Can you be a data scientist without knowing how to code? Nope. But if it is that simple, why did I write this article?
It turns out the answer is a little more nuanced than that. In my view a data scientist is someone who is at a scientist level of knowledge for the uses of data. Scientist level skills are not something you can take a shortcut on.
Not all scientists match stereotypes
There are several different “flavors” of scientist in the real world. While there are of course university researchers, field biologists, and pharmaceutical developers, there are also practitioners like the chemists at Procter & Gamble working on what your Old Spice body wash smells like.
Data science is similar in that respect. While the perception of typical scientists all wearing white lab coats is wrong, the perception that all data scientists work at internet companies like Facebook and Google is equally wrong. Listen to some of the guests on the DataFramed podcast and you’ll see they come from backgrounds including consulting, non-profits, medicine, retail, etc.

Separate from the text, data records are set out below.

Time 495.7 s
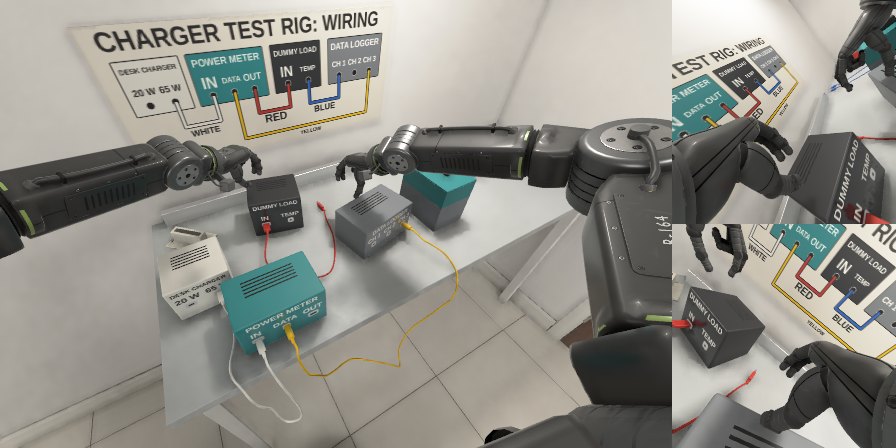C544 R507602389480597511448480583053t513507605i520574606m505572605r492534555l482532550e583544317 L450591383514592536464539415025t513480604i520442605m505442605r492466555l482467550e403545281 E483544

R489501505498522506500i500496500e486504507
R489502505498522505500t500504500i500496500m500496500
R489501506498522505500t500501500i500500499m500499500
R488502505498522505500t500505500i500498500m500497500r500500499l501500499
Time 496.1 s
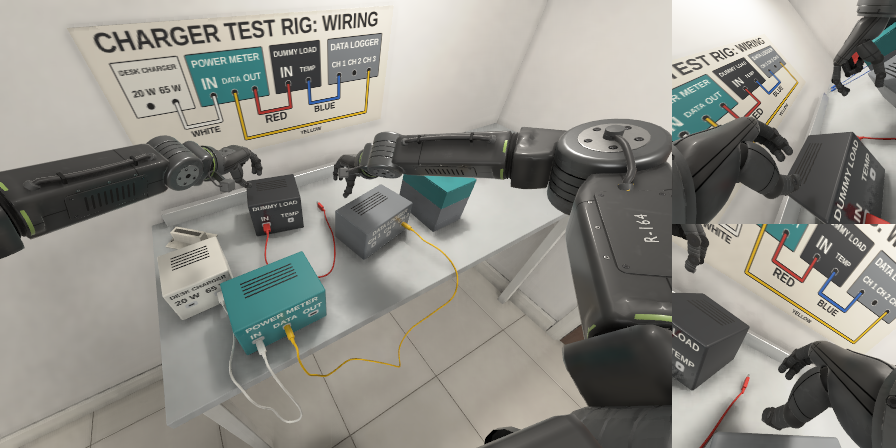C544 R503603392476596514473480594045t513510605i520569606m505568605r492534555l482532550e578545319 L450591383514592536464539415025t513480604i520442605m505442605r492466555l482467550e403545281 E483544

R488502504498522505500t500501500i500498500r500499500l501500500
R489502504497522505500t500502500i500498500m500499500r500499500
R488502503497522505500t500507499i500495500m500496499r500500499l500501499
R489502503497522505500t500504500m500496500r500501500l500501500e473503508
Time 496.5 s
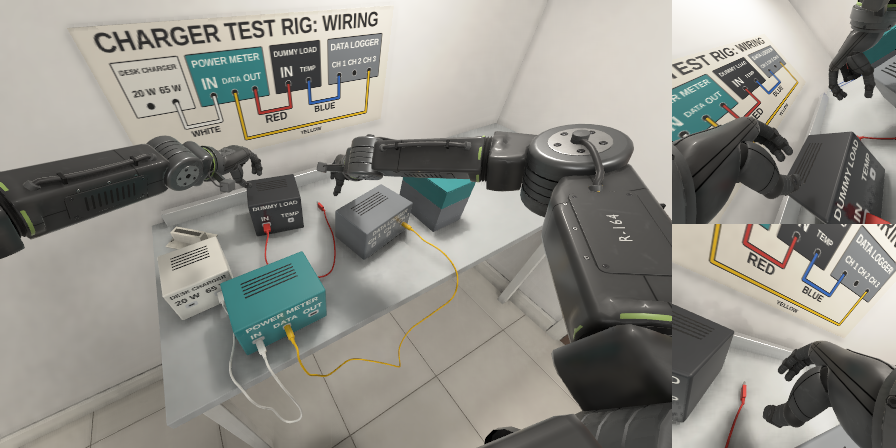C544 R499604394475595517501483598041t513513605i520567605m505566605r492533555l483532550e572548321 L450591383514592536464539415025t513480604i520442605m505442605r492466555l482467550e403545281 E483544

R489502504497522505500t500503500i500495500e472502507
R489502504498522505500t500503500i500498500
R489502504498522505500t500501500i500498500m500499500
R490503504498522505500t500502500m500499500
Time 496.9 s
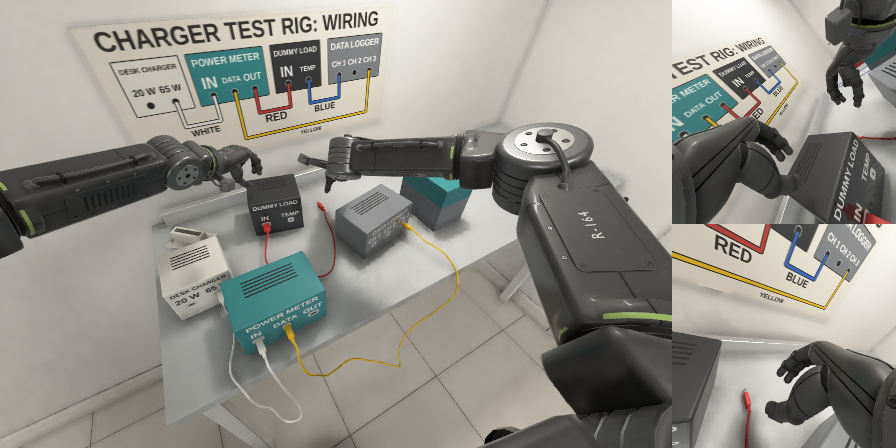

Where am I going with this?
Lots of professionals need to use science without being scientists
The science of brewing beer is based on chemistry that is simple at a high level but incredibly nuanced in the details. Large brewers and their suppliers employ scores of chemists to ensure consistent quality of execution and tinkering with new formulas.
However, one does not need to be a chemist to brew good beer at home. Knowledge of the chemical principles along with standardized ingredients and processes can produce remarkably good beer. (I used to be a good homebrewer despite struggling in Chemistry 101 & 102)
I see data science in the same way. I do not refer to myself as a data scientist because I do not think my skills are Heisenberg level. However, I do consider myself a strong data analytics practitioner (to be clear, I was a strong SAS programmer a couple years ago and am currently a Python hobbyist).
New tools and programs such as Microsoft Azure, KNIME, and Alteryx make it possible to perform complex analyses without writing a line of code. However, practitioners still need much of the appropriate background in math which is far more difficult than the coding aspect to know well.
Alteryx is to data science as WordPress is to web development
There is an example of something similar in the tech world. Twenty years ago in order to create a website that was anything more than one page with static content required coding skills.
In 2018 amateurs can create excellent sites with little no web development background using wordpress (well maybe some amateurs can…you all can see www.theanalyticsdude.com is mediocre at best). However, in order to call yourself a web developer you still need to have a solid background in html, CSS, PHP, etc.
Data science without coding; Is dropping this barrier to entry awesome, awful, or somewhere in between?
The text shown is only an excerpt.